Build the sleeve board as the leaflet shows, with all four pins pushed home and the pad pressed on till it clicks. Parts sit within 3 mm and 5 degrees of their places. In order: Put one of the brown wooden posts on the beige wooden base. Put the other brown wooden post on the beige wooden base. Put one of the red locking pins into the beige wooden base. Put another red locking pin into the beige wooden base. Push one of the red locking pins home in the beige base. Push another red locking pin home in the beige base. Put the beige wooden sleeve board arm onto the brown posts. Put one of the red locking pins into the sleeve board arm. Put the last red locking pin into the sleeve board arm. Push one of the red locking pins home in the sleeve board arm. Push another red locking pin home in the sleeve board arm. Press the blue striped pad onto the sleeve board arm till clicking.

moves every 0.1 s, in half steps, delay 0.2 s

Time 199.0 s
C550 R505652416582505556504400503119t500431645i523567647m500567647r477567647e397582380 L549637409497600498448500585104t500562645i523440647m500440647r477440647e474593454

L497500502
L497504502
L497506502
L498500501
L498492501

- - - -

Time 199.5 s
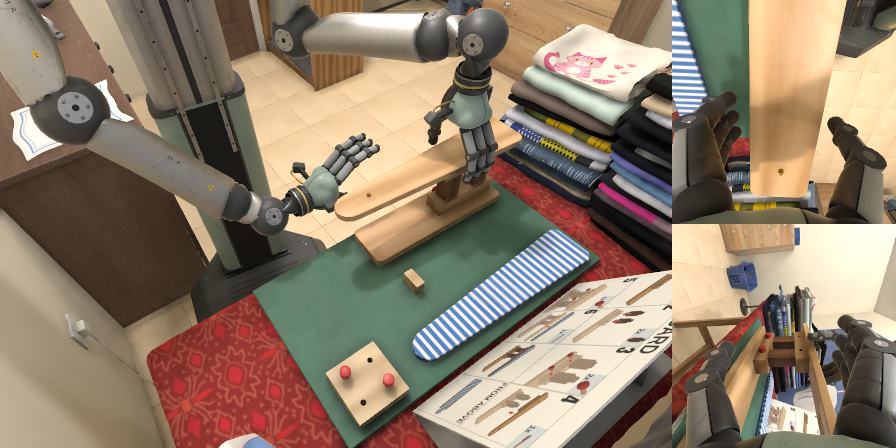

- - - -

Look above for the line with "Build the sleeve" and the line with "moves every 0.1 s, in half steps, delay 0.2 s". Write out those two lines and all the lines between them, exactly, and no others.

Build the sleeve board as the leaflet shows, with all four pins pushed home and the pad pressed on till it clicks. Parts sit within 3 mm and 5 degrees of their places. In order: Put one of the brown wooden posts on the beige wooden base. Put the other brown wooden post on the beige wooden base. Put one of the red locking pins into the beige wooden base. Put another red locking pin into the beige wooden base. Push one of the red locking pins home in the beige base. Push another red locking pin home in the beige base. Put the beige wooden sleeve board arm onto the brown posts. Put one of the red locking pins into the sleeve board arm. Put the last red locking pin into the sleeve board arm. Push one of the red locking pins home in the sleeve board arm. Push another red locking pin home in the sleeve board arm. Press the blue striped pad onto the sleeve board arm till clicking.

moves every 0.1 s, in half steps, delay 0.2 s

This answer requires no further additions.